Some common divergences

Hey. usually on machine learning we have to consider distances between different probability distributions. This is in fact a hard problem and there is a misconception that the most common way to do this is using the kl divergence. I believe that this is not true.

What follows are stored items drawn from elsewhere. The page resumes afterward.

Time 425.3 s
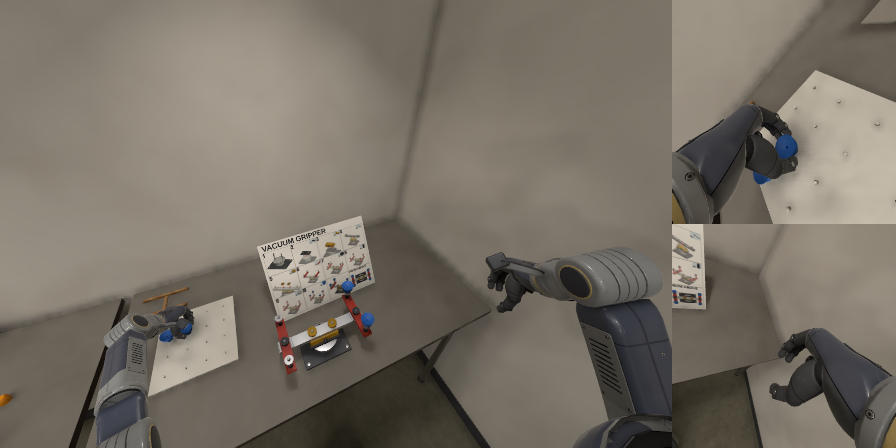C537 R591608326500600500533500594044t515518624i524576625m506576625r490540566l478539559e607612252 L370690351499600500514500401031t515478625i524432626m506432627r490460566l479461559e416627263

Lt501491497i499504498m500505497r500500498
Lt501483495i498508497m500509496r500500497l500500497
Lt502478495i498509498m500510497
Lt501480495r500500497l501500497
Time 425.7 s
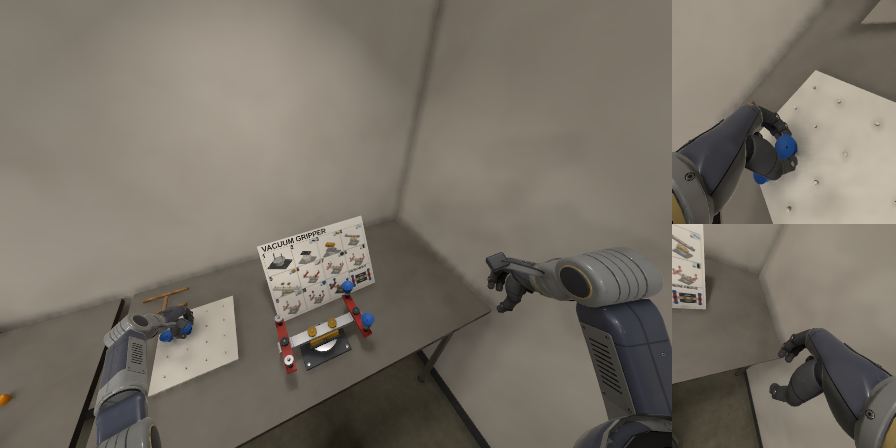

In fact, the KL divergence is not a metric, because it is not symmetric. It have nice properties that makes it useful but there are other metrics that are more useful in specific scenarios. Sadly these metrics are not taught on introductory courses in machine learning but there is a research trend on using these metrics on common architectures where you usually use the KL divergence on the loss, suck as the VAEs and DDPMs.

For example, here is a pseudocode for some common divergences

def kl_divergence(p, q):
    """
    Compute the Kullback-Leibler divergence D_KL(P || Q)
    """
    p = np.asarray(p, dtype=np.float64)
    q = np.asarray(q, dtype=np.float64)
    epsilon = 1e-10
    p = np.clip(p, epsilon, 1)
    q = np.clip(q, epsilon, 1)
    return np.sum(p * np.log(p / q))

def js_divergence(p, q):
    """
    Compute the Jensen-Shannon divergence between distributions P and Q
    """
    m = 0.5 * (p + q)
    return 0.5 * kl_divergence(p, m) + 0.5 * kl_divergence(q, m)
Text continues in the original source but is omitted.